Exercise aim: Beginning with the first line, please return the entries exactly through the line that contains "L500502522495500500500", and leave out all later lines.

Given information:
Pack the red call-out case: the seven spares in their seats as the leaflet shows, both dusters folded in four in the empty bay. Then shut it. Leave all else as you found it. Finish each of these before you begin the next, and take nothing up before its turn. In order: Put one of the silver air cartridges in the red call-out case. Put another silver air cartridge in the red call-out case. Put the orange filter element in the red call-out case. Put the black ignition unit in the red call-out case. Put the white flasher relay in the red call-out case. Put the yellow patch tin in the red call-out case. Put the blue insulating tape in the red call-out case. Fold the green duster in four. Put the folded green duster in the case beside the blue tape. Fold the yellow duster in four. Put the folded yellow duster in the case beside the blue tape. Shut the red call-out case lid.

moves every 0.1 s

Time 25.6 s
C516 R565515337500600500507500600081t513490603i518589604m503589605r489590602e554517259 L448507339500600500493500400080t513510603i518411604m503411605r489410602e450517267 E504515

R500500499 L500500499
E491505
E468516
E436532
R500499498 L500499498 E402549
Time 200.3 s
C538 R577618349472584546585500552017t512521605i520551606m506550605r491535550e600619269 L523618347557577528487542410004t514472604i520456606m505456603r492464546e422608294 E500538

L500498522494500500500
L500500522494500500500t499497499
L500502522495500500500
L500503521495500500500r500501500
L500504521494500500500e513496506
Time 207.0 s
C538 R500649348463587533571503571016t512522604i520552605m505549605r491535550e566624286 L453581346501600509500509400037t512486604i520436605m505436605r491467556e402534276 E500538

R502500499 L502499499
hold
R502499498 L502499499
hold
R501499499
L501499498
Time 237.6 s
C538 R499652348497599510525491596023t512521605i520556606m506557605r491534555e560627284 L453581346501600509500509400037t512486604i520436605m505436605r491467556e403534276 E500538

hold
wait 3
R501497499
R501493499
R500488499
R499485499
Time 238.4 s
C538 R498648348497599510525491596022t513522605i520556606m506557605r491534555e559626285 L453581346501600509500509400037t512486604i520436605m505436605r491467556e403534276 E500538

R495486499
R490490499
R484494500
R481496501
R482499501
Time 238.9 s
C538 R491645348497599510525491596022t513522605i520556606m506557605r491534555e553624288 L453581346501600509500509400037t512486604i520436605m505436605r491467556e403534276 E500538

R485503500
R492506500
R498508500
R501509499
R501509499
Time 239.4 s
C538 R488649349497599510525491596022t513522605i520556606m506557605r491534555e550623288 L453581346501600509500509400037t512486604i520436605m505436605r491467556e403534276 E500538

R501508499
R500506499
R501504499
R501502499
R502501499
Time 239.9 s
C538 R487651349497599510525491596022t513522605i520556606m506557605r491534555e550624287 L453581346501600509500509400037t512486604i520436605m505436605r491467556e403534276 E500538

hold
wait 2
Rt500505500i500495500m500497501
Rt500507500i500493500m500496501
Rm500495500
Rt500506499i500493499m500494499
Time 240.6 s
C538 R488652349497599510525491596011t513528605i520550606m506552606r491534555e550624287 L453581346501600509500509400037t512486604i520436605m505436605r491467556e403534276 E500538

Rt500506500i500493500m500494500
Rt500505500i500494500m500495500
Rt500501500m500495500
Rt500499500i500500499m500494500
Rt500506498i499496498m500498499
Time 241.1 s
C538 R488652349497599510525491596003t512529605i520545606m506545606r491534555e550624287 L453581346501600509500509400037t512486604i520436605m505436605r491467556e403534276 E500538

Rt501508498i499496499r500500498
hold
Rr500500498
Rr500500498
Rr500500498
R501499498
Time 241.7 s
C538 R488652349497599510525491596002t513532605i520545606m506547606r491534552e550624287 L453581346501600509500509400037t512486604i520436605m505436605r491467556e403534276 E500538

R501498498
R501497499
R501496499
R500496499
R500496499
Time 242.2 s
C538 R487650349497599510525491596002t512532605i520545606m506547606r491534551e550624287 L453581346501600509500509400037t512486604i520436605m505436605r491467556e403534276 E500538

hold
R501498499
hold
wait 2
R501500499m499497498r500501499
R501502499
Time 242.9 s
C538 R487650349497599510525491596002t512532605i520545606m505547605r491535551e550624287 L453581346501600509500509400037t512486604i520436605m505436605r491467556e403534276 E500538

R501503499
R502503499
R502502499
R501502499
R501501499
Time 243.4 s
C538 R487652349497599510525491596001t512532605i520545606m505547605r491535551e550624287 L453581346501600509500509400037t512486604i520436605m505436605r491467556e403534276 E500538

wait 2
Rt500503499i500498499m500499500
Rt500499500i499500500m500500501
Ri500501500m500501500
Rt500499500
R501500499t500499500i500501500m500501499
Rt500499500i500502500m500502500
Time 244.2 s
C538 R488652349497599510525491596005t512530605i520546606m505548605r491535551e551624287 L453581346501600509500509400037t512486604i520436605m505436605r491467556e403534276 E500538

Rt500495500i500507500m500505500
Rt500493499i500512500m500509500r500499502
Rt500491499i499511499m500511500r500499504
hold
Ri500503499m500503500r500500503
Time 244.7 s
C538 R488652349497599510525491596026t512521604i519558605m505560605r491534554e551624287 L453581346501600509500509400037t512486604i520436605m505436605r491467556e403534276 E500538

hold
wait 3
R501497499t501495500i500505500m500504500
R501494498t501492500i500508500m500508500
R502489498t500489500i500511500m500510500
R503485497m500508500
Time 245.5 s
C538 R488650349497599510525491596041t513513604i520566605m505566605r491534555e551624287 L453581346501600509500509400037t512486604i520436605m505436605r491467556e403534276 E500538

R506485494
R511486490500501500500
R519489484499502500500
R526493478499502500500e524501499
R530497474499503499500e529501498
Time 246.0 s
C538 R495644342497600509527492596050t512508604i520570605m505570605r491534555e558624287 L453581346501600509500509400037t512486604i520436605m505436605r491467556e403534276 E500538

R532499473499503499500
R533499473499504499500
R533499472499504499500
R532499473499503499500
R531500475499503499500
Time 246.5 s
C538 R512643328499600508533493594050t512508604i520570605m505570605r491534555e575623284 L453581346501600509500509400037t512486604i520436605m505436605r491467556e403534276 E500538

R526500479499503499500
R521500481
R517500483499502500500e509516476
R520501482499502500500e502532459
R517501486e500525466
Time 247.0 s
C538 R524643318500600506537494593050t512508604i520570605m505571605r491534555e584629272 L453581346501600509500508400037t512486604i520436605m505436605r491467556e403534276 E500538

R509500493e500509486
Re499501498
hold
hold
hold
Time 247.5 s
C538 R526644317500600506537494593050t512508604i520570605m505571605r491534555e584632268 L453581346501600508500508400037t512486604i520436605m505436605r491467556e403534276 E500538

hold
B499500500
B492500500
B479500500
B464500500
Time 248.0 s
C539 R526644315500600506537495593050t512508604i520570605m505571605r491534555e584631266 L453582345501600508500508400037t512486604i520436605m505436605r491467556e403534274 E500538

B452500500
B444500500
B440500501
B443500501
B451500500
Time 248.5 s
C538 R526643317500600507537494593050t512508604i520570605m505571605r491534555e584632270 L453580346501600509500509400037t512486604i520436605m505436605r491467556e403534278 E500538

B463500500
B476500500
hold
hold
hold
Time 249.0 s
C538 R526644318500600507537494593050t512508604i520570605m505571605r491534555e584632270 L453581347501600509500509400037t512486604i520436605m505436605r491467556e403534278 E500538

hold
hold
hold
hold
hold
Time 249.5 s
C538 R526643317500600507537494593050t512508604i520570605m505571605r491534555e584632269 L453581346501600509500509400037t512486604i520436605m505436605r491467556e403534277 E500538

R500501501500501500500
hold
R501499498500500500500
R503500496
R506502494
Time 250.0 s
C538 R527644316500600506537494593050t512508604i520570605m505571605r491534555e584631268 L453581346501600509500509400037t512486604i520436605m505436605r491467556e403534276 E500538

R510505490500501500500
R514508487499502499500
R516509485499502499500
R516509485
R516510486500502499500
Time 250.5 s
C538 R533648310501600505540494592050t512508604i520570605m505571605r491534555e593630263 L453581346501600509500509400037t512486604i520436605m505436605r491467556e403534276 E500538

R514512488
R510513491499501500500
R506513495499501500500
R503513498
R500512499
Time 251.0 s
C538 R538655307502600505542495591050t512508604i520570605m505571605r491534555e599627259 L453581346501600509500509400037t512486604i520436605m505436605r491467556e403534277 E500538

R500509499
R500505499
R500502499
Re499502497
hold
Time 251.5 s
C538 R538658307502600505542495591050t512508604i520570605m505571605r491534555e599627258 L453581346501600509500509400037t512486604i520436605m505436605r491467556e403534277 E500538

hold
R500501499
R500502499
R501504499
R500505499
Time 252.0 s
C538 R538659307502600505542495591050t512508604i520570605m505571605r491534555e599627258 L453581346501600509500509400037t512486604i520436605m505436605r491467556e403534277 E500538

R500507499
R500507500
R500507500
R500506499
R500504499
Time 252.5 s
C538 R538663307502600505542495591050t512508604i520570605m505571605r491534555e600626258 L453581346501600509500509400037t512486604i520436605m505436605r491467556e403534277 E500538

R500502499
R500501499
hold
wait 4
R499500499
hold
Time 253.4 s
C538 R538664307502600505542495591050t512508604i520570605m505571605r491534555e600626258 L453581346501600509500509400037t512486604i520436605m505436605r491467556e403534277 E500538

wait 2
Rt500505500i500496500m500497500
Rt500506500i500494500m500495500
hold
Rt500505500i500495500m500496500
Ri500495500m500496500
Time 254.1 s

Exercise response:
Pack the red call-out case: the seven spares in their seats as the leaflet shows, both dusters folded in four in the empty bay. Then shut it. Leave all else as you found it. Finish each of these before you begin the next, and take nothing up before its turn. In order: Put one of the silver air cartridges in the red call-out case. Put another silver air cartridge in the red call-out case. Put the orange filter element in the red call-out case. Put the black ignition unit in the red call-out case. Put the white flasher relay in the red call-out case. Put the yellow patch tin in the red call-out case. Put the blue insulating tape in the red call-out case. Fold the green duster in four. Put the folded green duster in the case beside the blue tape. Fold the yellow duster in four. Put the folded yellow duster in the case beside the blue tape. Shut the red call-out case lid.

moves every 0.1 s

Time 25.6 s
C516 R565515337500600500507500600081t513490603i518589604m503589605r489590602e554517259 L448507339500600500493500400080t513510603i518411604m503411605r489410602e450517267 E504515

R500500499 L500500499
E491505
E468516
E436532
R500499498 L500499498 E402549
Time 200.3 s
C538 R577618349472584546585500552017t512521605i520551606m506550605r491535550e600619269 L523618347557577528487542410004t514472604i520456606m505456603r492464546e422608294 E500538

L500498522494500500500
L500500522494500500500t499497499
L500502522495500500500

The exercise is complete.